По городку гуляют слухи, что в восточной Белоруссии уже не осталось ни одного еврея, что в таких городах, как Полоцк, Витебск, Минск, всех евреев расстреляли в первый же день германской оккупации. Расстреливали их не только немцы, а также и белорусы. Также и здесь, в Глубоком, отношение полиции, в которой служат местные жители, белорусы и поляки, к евреям хуже, чем отношение к ним немцев. И жители только и ждут, чтобы им разрешили расправиться с евреями и наследовать их имущество.

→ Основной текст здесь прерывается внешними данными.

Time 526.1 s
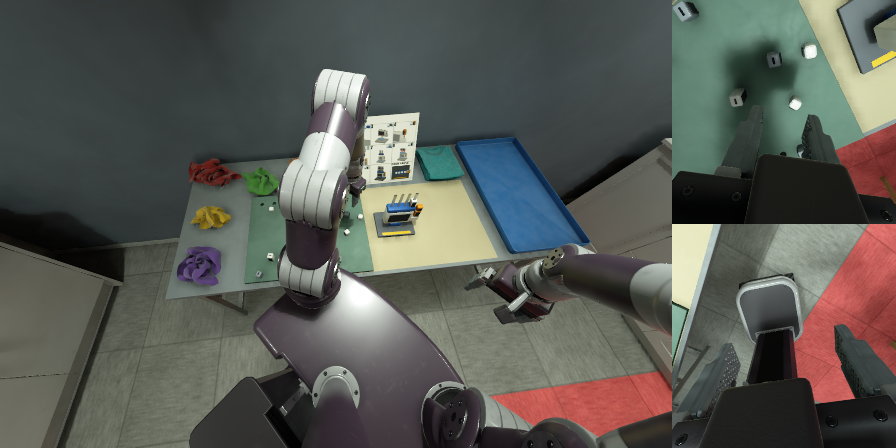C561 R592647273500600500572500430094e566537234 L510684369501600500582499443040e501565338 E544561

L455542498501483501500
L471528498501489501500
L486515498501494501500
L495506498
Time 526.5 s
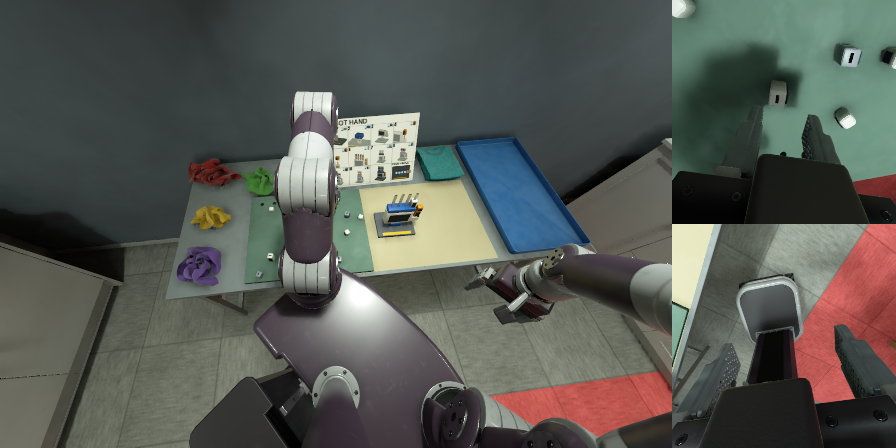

Пришли в "юденрат" и там встретили трех наших товарищей из другой группы. Они тоже добрались до города вчера. Рассказал им, что третья группа схвачена немцами в городке Данилович. Мы не знали, какова судьба четвертой группы. Попросили главу "юденрата" помочь нам временно устроиться, но он ответил, что не в силах этого сделать и мы должны полагаться лишь на самих себя. Было слишком опасно оставаться в помещении "юденрата", ибо немцы и местные полицейские появлялись здесь время от времени — брать людей на работу. Полицейские знали в лицо всех евреев городка, и могли сразу определить, что мы беженцы. Опасно было ходить по городу: у местных евреев были документы, выданные немцами, у нас же вообще никаких документов не было. Мы решили, что каждый отыщет себе укрытие в еврейской семье, а вечером встретимся в "юденрате".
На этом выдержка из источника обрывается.